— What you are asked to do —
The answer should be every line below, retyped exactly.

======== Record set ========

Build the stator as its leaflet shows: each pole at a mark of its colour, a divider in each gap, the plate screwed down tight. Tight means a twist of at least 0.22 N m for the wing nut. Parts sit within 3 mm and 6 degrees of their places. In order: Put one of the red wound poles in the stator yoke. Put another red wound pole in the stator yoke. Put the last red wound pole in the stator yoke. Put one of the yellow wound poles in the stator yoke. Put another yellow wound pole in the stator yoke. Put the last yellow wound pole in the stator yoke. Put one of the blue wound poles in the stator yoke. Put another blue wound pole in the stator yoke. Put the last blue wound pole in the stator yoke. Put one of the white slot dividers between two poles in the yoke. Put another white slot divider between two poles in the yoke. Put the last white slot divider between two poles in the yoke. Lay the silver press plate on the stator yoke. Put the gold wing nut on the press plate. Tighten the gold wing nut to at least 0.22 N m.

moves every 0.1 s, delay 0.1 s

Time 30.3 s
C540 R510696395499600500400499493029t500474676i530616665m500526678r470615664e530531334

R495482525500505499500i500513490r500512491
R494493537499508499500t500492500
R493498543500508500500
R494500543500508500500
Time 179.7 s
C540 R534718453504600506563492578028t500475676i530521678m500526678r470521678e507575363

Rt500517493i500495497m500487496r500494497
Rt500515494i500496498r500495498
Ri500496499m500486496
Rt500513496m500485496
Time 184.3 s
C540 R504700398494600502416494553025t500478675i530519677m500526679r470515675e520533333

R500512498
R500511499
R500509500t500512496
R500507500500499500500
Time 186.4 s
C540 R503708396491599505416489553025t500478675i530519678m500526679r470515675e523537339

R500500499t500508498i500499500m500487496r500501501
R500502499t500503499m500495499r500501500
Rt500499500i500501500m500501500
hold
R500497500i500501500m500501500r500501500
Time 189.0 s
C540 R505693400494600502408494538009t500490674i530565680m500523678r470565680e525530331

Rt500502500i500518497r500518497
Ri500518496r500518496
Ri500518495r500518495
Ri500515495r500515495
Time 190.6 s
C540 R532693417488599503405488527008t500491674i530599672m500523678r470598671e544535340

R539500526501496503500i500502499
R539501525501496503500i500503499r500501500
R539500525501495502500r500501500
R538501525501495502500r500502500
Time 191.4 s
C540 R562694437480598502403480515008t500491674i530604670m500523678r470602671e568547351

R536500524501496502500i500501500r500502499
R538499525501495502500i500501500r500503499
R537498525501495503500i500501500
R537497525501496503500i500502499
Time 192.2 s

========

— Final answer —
Build the stator as its leaflet shows: each pole at a mark of its colour, a divider in each gap, the plate screwed down tight. Tight means a twist of at least 0.22 N m for the wing nut. Parts sit within 3 mm and 6 degrees of their places. In order: Put one of the red wound poles in the stator yoke. Put another red wound pole in the stator yoke. Put the last red wound pole in the stator yoke. Put one of the yellow wound poles in the stator yoke. Put another yellow wound pole in the stator yoke. Put the last yellow wound pole in the stator yoke. Put one of the blue wound poles in the stator yoke. Put another blue wound pole in the stator yoke. Put the last blue wound pole in the stator yoke. Put one of the white slot dividers between two poles in the yoke. Put another white slot divider between two poles in the yoke. Put the last white slot divider between two poles in the yoke. Lay the silver press plate on the stator yoke. Put the gold wing nut on the press plate. Tighten the gold wing nut to at least 0.22 N m.

moves every 0.1 s, delay 0.1 s

Time 30.3 s
C540 R510696395499600500400499493029t500474676i530616665m500526678r470615664e530531334

R495482525500505499500i500513490r500512491
R494493537499508499500t500492500
R493498543500508500500
R494500543500508500500
Time 179.7 s
C540 R534718453504600506563492578028t500475676i530521678m500526678r470521678e507575363

Rt500517493i500495497m500487496r500494497
Rt500515494i500496498r500495498
Ri500496499m500486496
Rt500513496m500485496
Time 184.3 s
C540 R504700398494600502416494553025t500478675i530519677m500526679r470515675e520533333

R500512498
R500511499
R500509500t500512496
R500507500500499500500
Time 186.4 s
C540 R503708396491599505416489553025t500478675i530519678m500526679r470515675e523537339

R500500499t500508498i500499500m500487496r500501501
R500502499t500503499m500495499r500501500
Rt500499500i500501500m500501500
hold
R500497500i500501500m500501500r500501500
Time 189.0 s
C540 R505693400494600502408494538009t500490674i530565680m500523678r470565680e525530331

Rt500502500i500518497r500518497
Ri500518496r500518496
Ri500518495r500518495
Ri500515495r500515495
Time 190.6 s
C540 R532693417488599503405488527008t500491674i530599672m500523678r470598671e544535340

R539500526501496503500i500502499
R539501525501496503500i500503499r500501500
R539500525501495502500r500501500
R538501525501495502500r500502500
Time 191.4 s
C540 R562694437480598502403480515008t500491674i530604670m500523678r470602671e568547351

R536500524501496502500i500501500r500502499
R538499525501495502500i500501500r500503499
R537498525501495503500i500501500
R537497525501496503500i500502499
Time 192.2 s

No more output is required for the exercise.